La mañana se va rápida y casi sin darme cuenta es hora de almorzar. Como estoy conciente de mi peso, me preparo un ensalada de verdura fresca con tomates, tuna, un té, y ya. Estoy lista para continuar.
A veces tengo que salir a hacer algunas compras, y aprovecho esta hora del día para hacerlo. Trato de moverme lo más rápido posible para volver y retomar las actividades de oficina que muchas veces requieren esté en conferencia de teléfono con colegas por casi una hora.
Pasada las cuatro de la tarde, uno de mis hijos llega de vuelta del colegio y mi dinámica cambia. Es hora de otro snack, pero esta vez él prefiere un tazón de avena con manzanas.

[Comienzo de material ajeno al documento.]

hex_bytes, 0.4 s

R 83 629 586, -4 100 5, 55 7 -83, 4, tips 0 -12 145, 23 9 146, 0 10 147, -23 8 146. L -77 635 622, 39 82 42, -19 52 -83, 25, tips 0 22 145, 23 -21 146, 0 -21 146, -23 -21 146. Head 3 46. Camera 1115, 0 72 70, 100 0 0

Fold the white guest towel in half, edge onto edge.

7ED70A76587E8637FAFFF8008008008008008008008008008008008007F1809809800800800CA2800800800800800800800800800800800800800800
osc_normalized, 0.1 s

Luego las tareas y recién entonces, por qué no, un ratito de video juegos.
Una vez que los tengo organizados, haciendo sus cosas, vuelvo al trabajo de oficina pero esta vez la hora de la cena está cerca y tengo que ir pensando en cambiar de actividad para dedicarme a la cocina. 

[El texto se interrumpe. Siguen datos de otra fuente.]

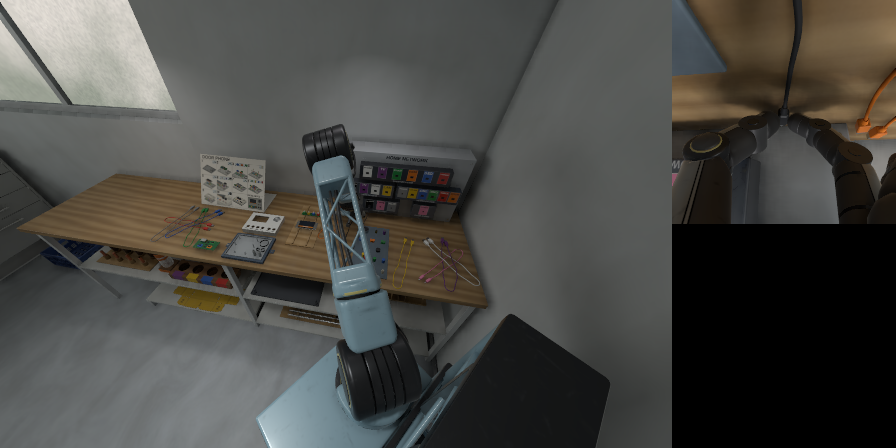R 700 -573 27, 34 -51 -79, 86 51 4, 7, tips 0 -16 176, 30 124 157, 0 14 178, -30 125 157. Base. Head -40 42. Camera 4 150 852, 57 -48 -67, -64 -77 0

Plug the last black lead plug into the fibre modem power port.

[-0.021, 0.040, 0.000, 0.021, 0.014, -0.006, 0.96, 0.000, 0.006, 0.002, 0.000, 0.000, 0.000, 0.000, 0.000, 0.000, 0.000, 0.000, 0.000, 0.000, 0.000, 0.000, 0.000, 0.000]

Cerca de las 6:00 pm., si no hay nada urgente, cierro la computadora y me voy a la cocina. Esta es una hora de socialización con mi marido donde intercambiamos ideas y hablamos de todo un poco, familia y demás, mientras cocinamos. ¡Me encanta el 'team work'!
La cena la tenemos alrededor de las 7:00 pm. donde escucho las últimas historias del colegio, qué nuevos juegos de computadoras se están anunciando, las actividades con amigos y comentario que ha hecho algún profesor.
De vuelta del supermercado a las 9:00 pm., mando a los niños a acostarse y leer un rato mientras pongo los alimentos en la alacena y el refrigerador. ¡Por suerte no olvidé de comprar las infaltables barritas de cereal Chewy! Me aseguro que los chicos tengan todo listo para el día siguiente. Les doy un beso de buenas noches y un abrazo.
Un día en la vida de una madre es una aventura épica. Pero con unos pocos tips de organización y alimentación se puede encarar el día con más alegría y tranquilidad. Y tú... ¿Cómo te llenas de energía para pasar tu día?